I will guide you towards getting clear on what you are wanting for yourself – both overall in therapy and in each session. If you’re not clear on that right away, that’s okay. We’ll clarify it together.

Once we have a shared agreement about what it is we’re doing, it will be much easier for us to dive in with more confidence.

Becoming someone different

There are broadly two types of therapy:

  • DOING-focused: gives you tools and coping skills to manage your behavior

  • BEING-focused: addresses deep structures of how you construct your reality and make sense of who you are

I may sometimes offer you coping skills as a useful first aid. But really, I’m in the business of helping you grow and evolve your sense of who you are. Because I believe the deep automatic structures in our nervous systems are usually at the root of our present difficulties. We have an “operating system” of unconscious life instructions. It’s always just been trying to help, but it’s now limiting us.

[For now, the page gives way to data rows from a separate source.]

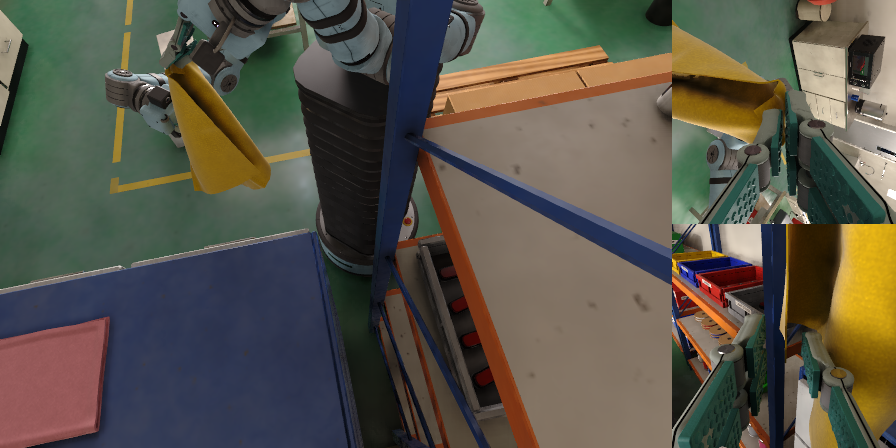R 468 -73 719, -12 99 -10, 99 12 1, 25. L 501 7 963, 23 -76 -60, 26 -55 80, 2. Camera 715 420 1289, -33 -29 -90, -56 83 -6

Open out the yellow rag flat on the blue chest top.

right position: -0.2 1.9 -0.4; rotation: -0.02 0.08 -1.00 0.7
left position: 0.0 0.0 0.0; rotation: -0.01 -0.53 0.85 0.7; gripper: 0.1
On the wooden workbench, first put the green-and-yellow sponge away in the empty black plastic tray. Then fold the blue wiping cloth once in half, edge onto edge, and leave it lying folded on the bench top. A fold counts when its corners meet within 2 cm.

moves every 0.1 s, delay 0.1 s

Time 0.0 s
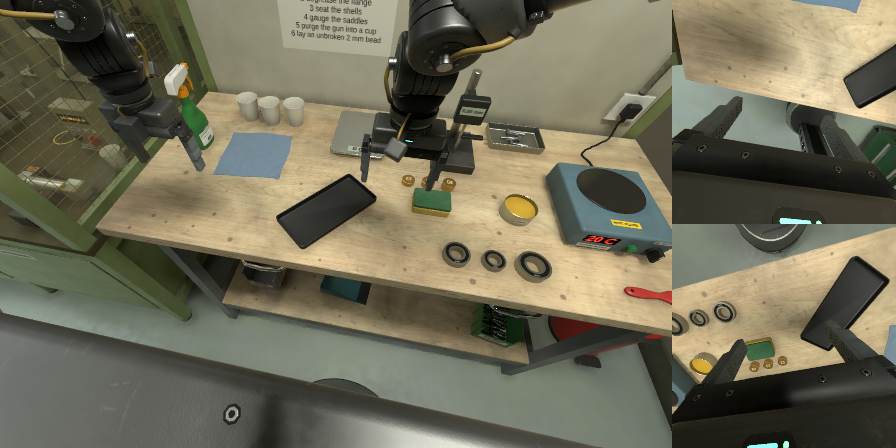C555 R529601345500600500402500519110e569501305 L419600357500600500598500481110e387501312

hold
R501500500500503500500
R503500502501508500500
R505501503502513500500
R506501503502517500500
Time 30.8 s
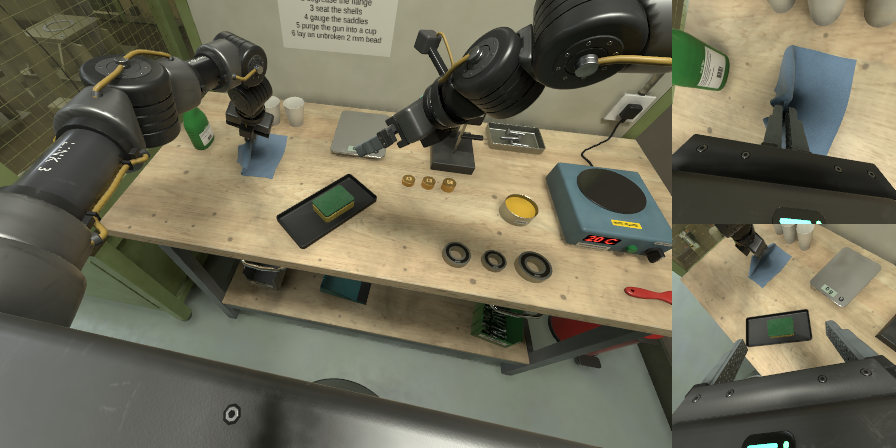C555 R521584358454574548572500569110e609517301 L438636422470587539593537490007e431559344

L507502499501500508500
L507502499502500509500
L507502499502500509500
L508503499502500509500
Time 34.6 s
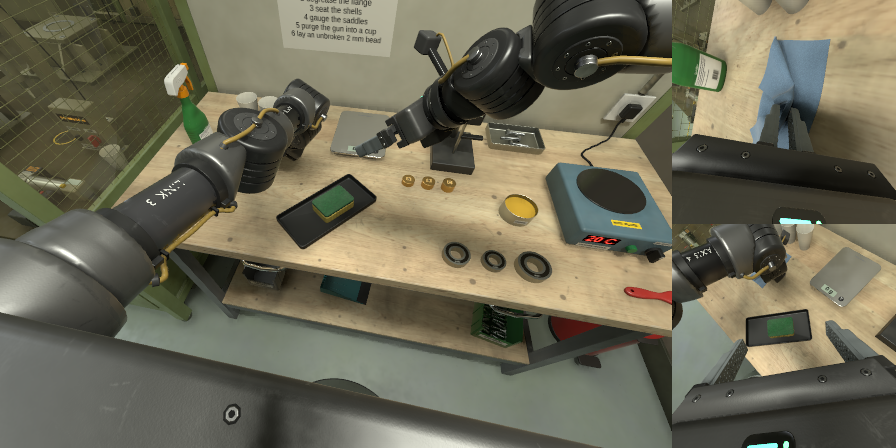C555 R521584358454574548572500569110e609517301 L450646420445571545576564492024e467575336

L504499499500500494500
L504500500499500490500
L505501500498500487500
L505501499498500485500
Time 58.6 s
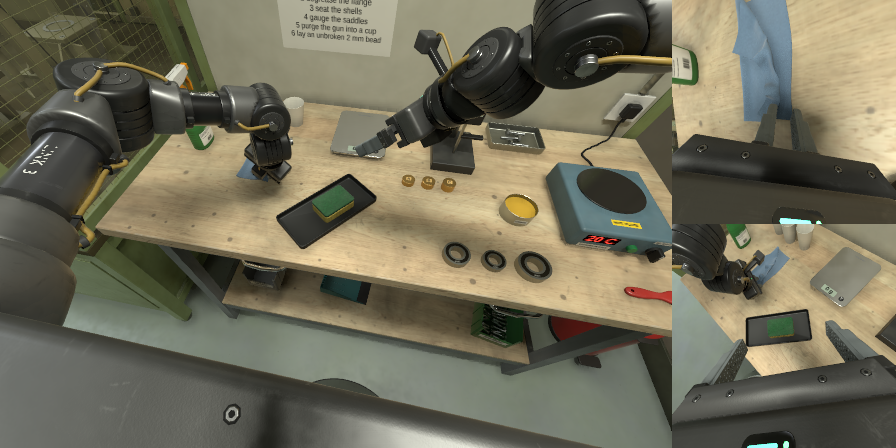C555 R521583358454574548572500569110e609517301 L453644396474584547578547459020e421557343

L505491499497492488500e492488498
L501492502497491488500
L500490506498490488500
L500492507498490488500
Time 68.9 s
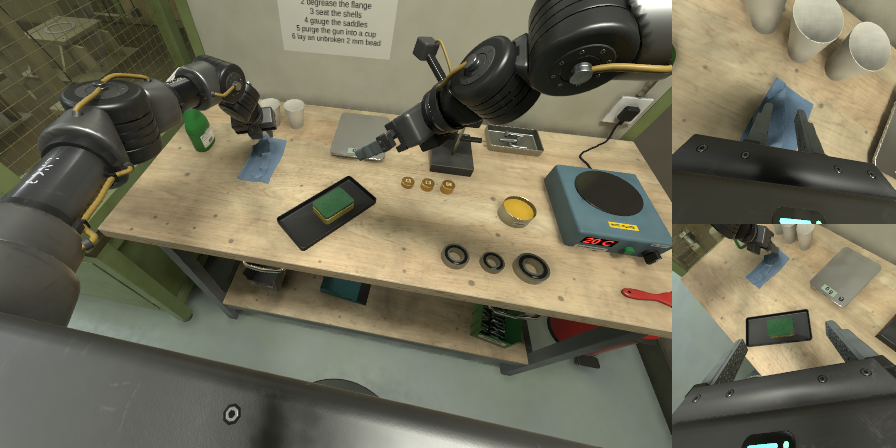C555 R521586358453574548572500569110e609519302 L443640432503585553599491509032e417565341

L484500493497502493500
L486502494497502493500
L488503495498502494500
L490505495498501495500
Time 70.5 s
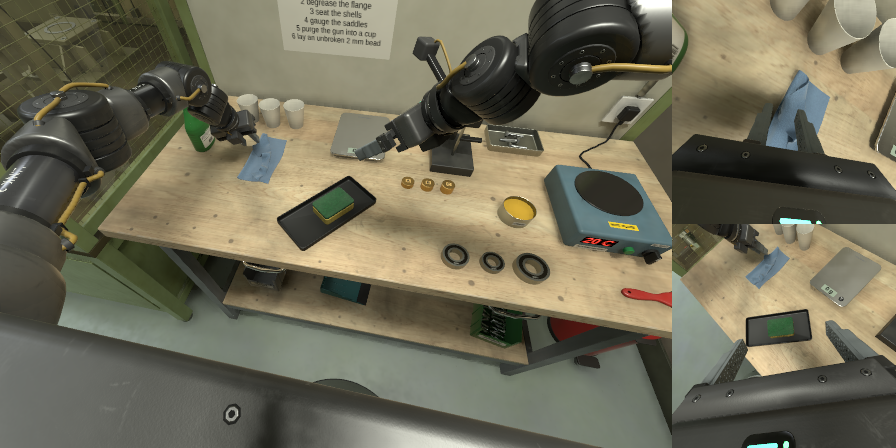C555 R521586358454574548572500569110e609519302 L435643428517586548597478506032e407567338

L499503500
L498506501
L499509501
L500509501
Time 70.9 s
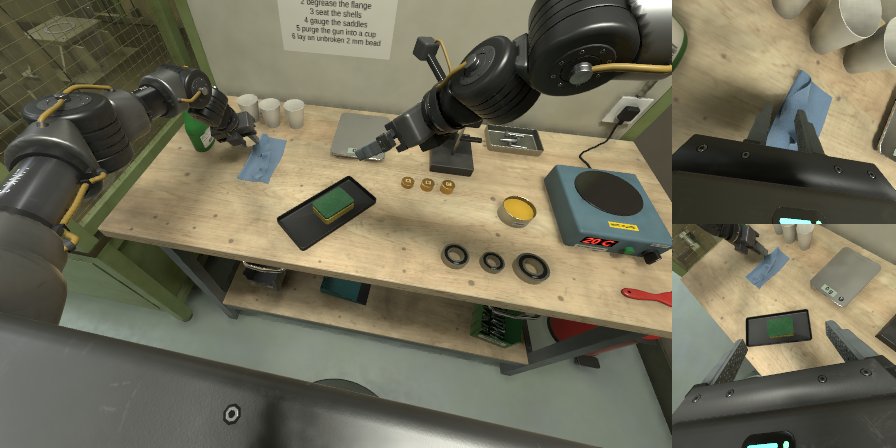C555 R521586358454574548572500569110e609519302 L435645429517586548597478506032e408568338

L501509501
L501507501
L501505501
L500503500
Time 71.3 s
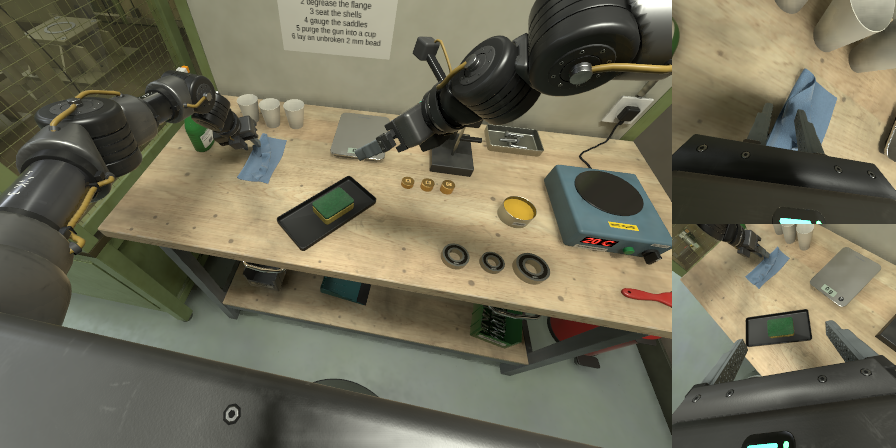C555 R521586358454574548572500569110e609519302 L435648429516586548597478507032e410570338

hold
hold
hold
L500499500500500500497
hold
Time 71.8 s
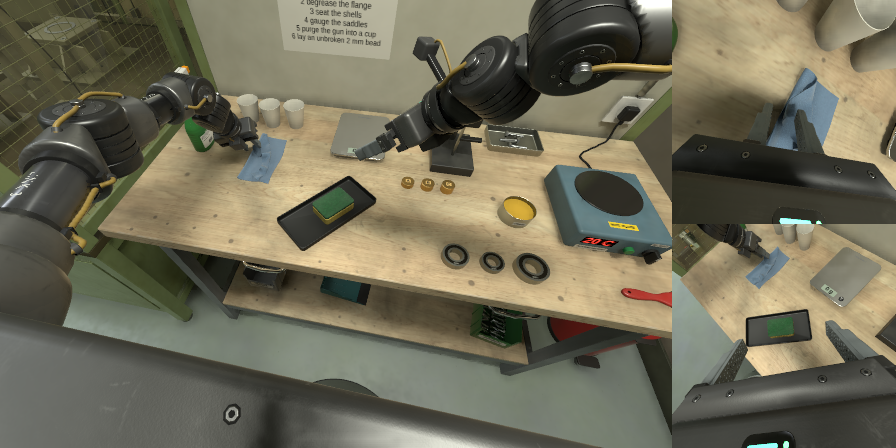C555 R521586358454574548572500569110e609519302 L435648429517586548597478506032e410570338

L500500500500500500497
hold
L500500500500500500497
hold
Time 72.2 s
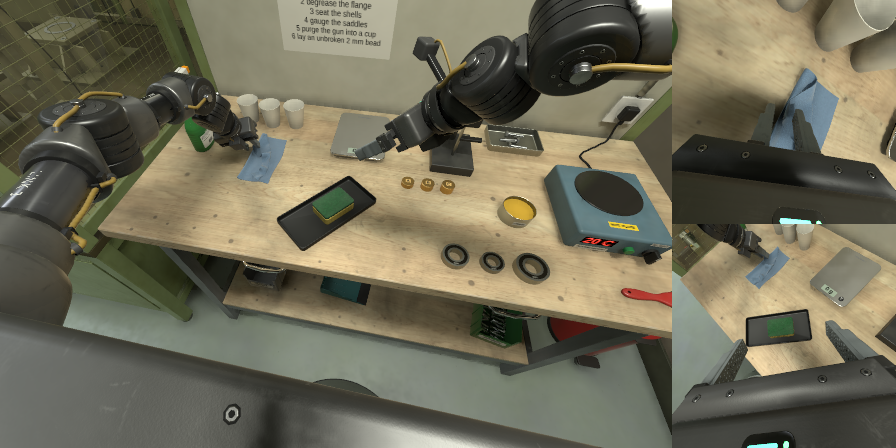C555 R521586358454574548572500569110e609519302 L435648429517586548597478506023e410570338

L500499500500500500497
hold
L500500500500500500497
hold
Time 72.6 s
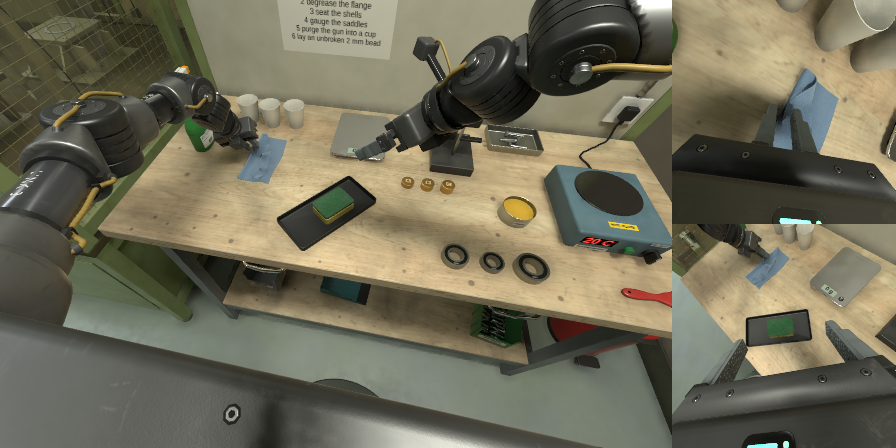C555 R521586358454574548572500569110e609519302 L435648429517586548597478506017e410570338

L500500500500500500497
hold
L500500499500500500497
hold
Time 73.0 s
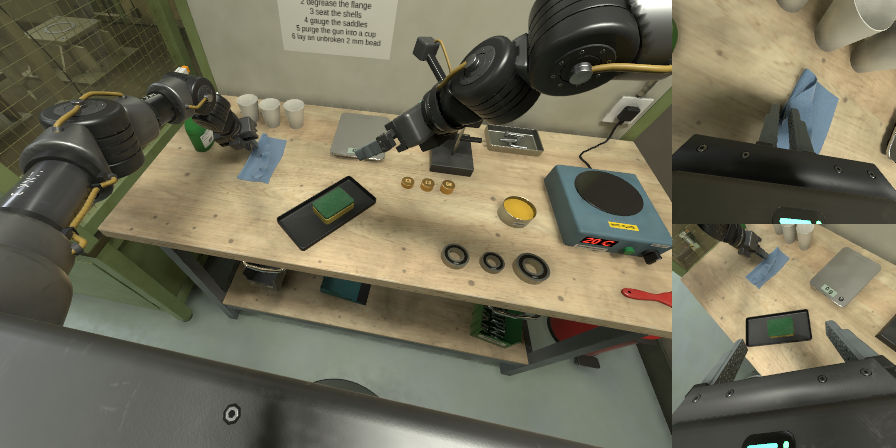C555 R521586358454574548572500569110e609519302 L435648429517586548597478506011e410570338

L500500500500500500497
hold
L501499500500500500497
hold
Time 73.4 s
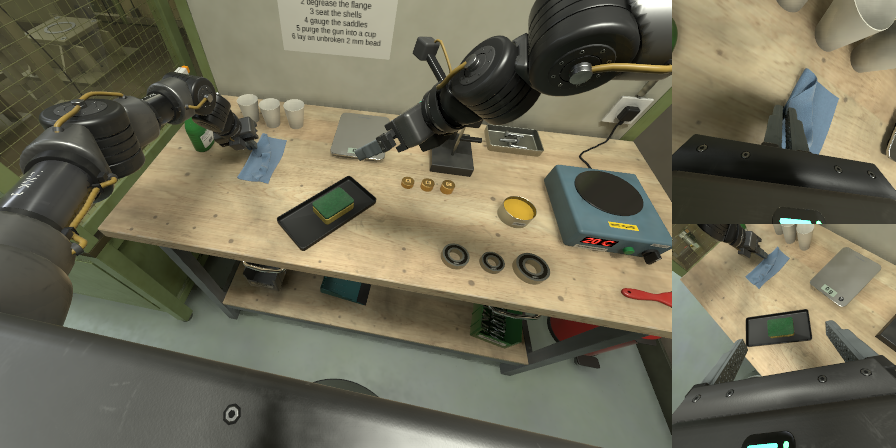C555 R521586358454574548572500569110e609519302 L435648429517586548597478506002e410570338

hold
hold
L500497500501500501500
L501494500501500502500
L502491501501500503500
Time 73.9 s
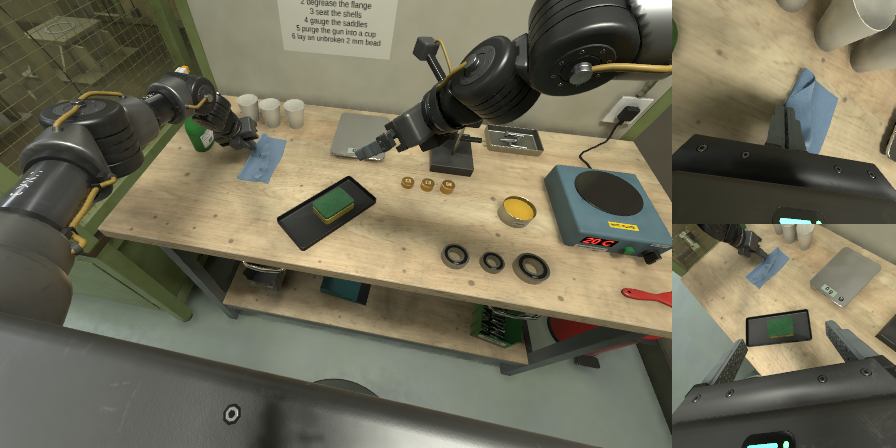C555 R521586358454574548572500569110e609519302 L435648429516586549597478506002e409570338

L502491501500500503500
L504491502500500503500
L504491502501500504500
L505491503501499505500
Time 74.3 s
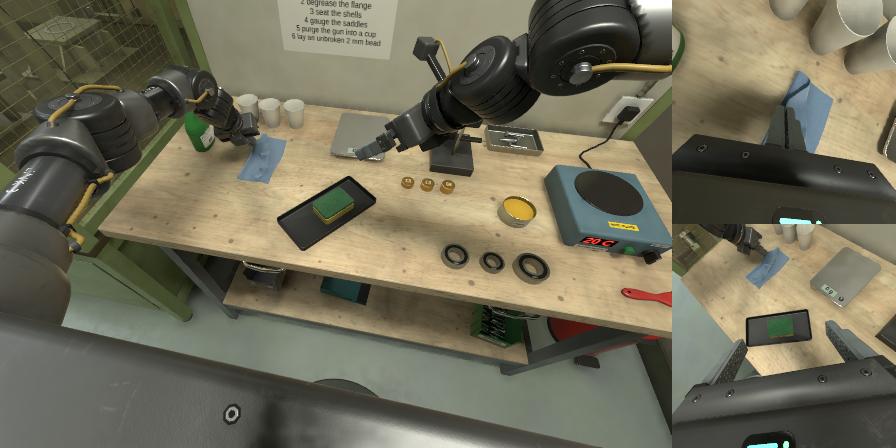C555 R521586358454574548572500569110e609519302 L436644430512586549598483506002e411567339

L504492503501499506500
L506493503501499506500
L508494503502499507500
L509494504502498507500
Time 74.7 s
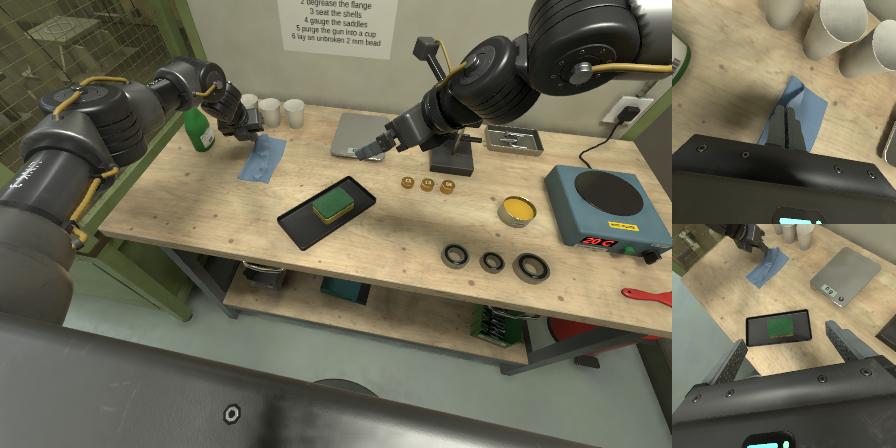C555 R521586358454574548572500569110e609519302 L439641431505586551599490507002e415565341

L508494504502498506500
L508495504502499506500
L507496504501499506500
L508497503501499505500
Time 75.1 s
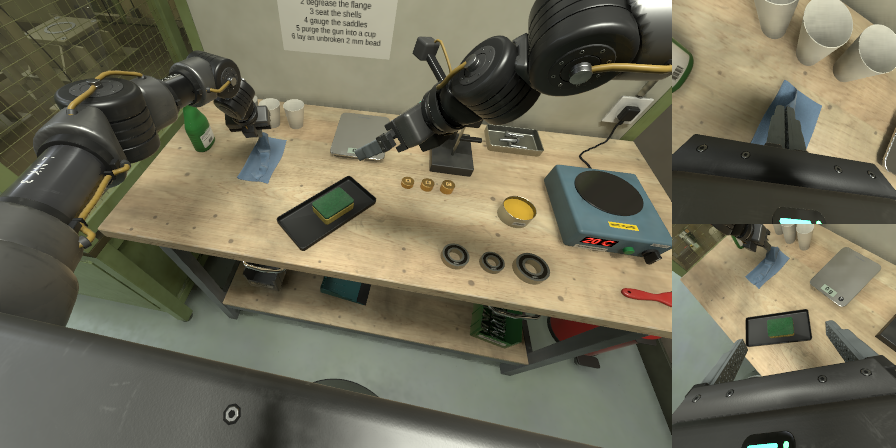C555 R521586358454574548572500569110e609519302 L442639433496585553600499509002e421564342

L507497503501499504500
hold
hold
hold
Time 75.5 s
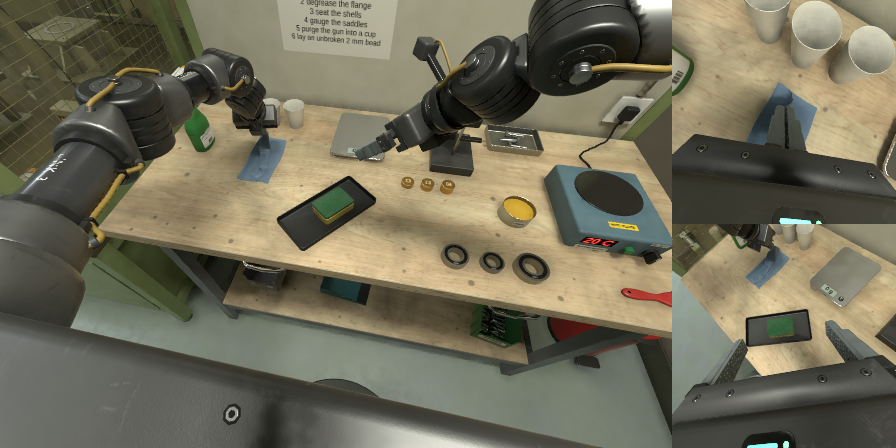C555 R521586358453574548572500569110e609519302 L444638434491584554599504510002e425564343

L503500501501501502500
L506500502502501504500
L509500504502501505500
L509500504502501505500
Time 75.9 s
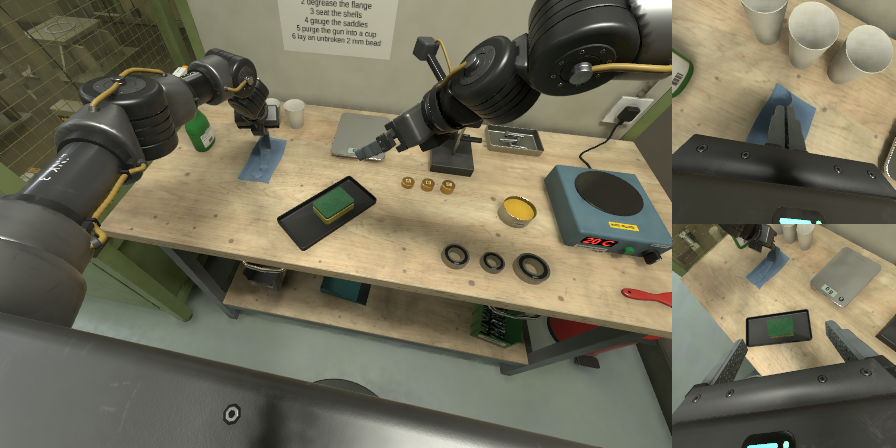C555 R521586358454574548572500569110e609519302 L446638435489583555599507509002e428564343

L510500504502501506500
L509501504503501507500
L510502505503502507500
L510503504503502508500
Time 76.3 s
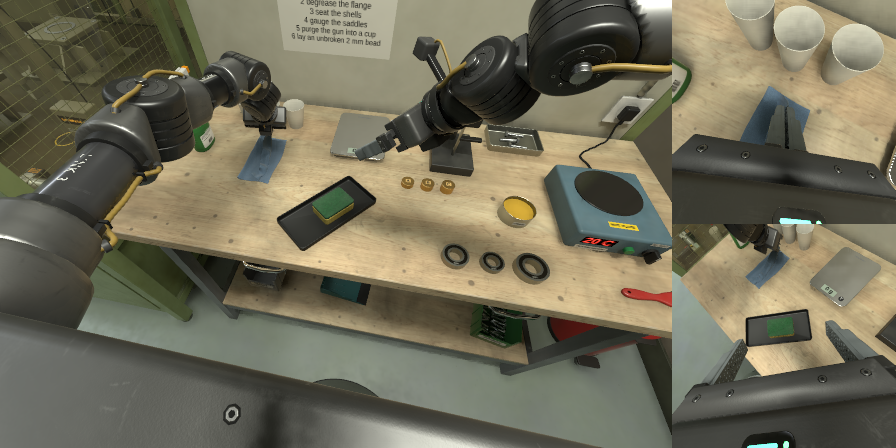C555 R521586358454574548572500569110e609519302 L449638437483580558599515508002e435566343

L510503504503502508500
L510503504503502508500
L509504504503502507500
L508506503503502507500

In therapy with me, we’re aiming for an upgrade in your basic operating system: how you experience yourself, what you believe the world to be like, what actions naturally flow from this. This means taking a risk to step into something you don’t already know today.

Learning through small steps

Paradoxically, to change the deep automatic structures, I emphasize being with what is so rather than pushing for change to happen fast. Compassionate relationship and awareness of how you actually are today creates the best environment to organically grow towards a different tomorrow.

We add conscious awareness bit by bit. I’ll never “make you” talk about your traumas; if you’re charging too full-speed ahead, I will slow you down. We move at the speed of safety: we find your edge of what you can comfortably tolerate and still be present and engaged. Then you stretch just a little beyond your comfort zone. That way you can experience small moments of success and mastery, building towards sustainable progress.

What we do in sessions

We will be slowing down, noticing and naming what’s happening within you and between us in the present. This builds your capacity to have more experiences and still be okay.

Most people haven’t learned to feel safe on purpose. I will support you with physical practices that train your flexibility: at ease with increasing stress, safe and relaxed when in no immediate danger, yet responsive to real threats.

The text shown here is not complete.